We have adopted, in our articles of incorporation, a provision that eliminates
and limits the personal liability of each of our directors and officers to the
full extent permitted by the laws of the State of Arizona.


Item 16. Exhibits.

        EXHIBIT
        NUMBER      DESCRIPTION OF EXHIBIT

          5    Opinion of Law Office of Steven P. Oman, P.C.

         23.1  Consent of Law Office of Steven P. Oman, P.C. (included in
               Exhibit 5).

         23.2  Consent of Semple & Cooper, LLP, Independent Auditors.

         24.1  Power of Attorney.  Located following signature page of this
               Registration Statement.

                                      26

Item 17. Undertakings.

The undersigned registrant hereby undertakes:

(1) To file, during any period in which offers or sales are being made, a
post-effective amendment to this registration statement:

         (A) To include any prospectus required by Section 10(a)(3) of the
         Securities Act;


         (B) To reflect in the prospectus any facts or events which,
         individually or together, represent a fundamental change in the
         information set forth in the registration statement. Notwithstanding
         the foregoing, any increase or decrease in volume of securities offered
         (if the total dollar value of securities offered would not exceed that
         which was registered) and any deviation from the low or high end of the
         estimated maximum offering range may be reflected in the form of
         prospectus filed with the Commission pursuant to Rule 424(b) if, in the
         aggregate, the changes in volume and price represent no more than a 20
         percent change in the maximum aggregate offering price set forth in the
         "Calculation of Registration Fee" table in the effective registration
         statement;

         (C) To include any additional or changed material information with
         respect to the plan of distribution;

provided, however, that paragraphs (1)(A), (1)(B) and (1)(C) do not apply if the
information required to be included in a post-effective amendment by those
paragraphs is contained in periodic reports filed by the registrant under the
Exchange Act, or is contained in a form of prospectus filed pursuant to Rule
424(b) that is deemed part of and included in the registration statement
material.


(2) That, for the purpose of determining any liability under the Securities Act,
each such post-effective amendment shall be deemed to be a new registration
statement relating to the securities offered therein, and the offering of such
securities at that time shall be deemed to be the initial bona fide offering
thereof.

(3) To remove from registration by means of a post-effective amendment any of
the securities being registered which remain unsold at the termination of the
offering.

(4) That, for the purposes of determining any liability under the Securities
Act, each filing of the registrant's annual report pursuant to Section 13(a) or
15(d) of the Exchange Act that is incorporated by reference in the registration
statement shall be deemed to be a new registration statement relating to the
securities offered therein, and the offering of such securities at that time
shall be deemed to be the initial bona fide offering thereof.

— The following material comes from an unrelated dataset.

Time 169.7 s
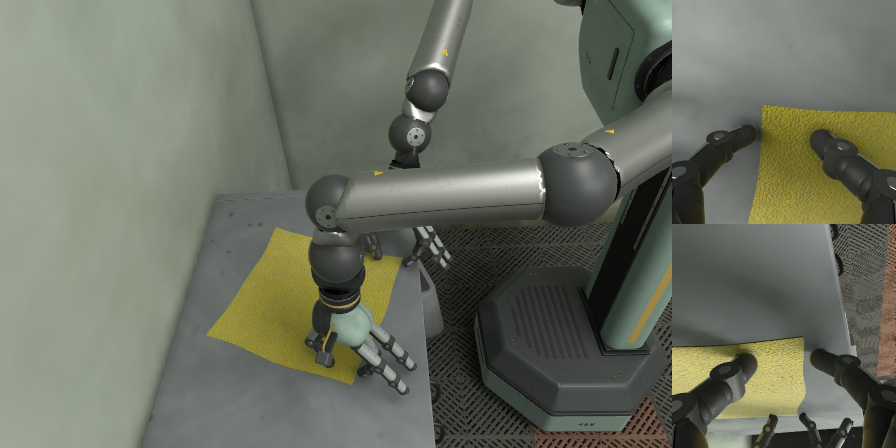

(5) That, for purposes of determining any liability under the Securities Act to
any purchaser, each prospectus filed pursuant to Rule 424(b) as part of a
registration statement relating to an offering shall be deemed to be part of and
included in the registration statement as of the date it was first used after
effectiveness. Provided, however, that no statement made in a registration
statement or prospectus that is part of the registration statement or made in a
document incorporated or deemed incorporated by reference into the registration
statement or prospectus that is part of the registration statement will, as to a
purchaser with a time of contract of sale prior to such first use, supersede or
modify any statement that was made in the registration statement or prospectus
that was part of the registration statement or made in any document immediately
prior to such date of first use.
                                       27



Insofar as indemnification for liabilities arising under the Securities Act may
be permitted to directors, officers and controlling persons of the registrant
pursuant to the foregoing provisions, or otherwise, the registrant has been
advised that in the opinion of the SEC such indemnification is against public
policy as expressed in the Securities Act and is, therefore, unenforceable. In
the event that a claim for indemnification against such liabilities (other than
the payment by the registrant of expenses incurred or paid by a director,
officer or controlling person of the registrant in the successful defense of any
action, suit or proceeding) is asserted by such director, officer or controlling
person in connection with the securities being registered, the registrant will,
unless in the opinion of its counsel the matter has been settled by controlling
precedent, submit to a court of appropriate jurisdiction the question whether
such indemnification by it is against public policy as expressed in the
Securities Act and will be governed by the final adjudication of such issue.

SIGNATURES


Pursuant to the requirements of the Securities Act of 1933, the registrant
certifies that it has reasonable grounds to believe that it meets all of the
requirements for filing on Form S-3 and has duly caused this registration
statement to be signed on its behalf by the undersigned, thereunto duly
authorized, in the City of Scottsdale, State of Arizona, on November 10, 2006.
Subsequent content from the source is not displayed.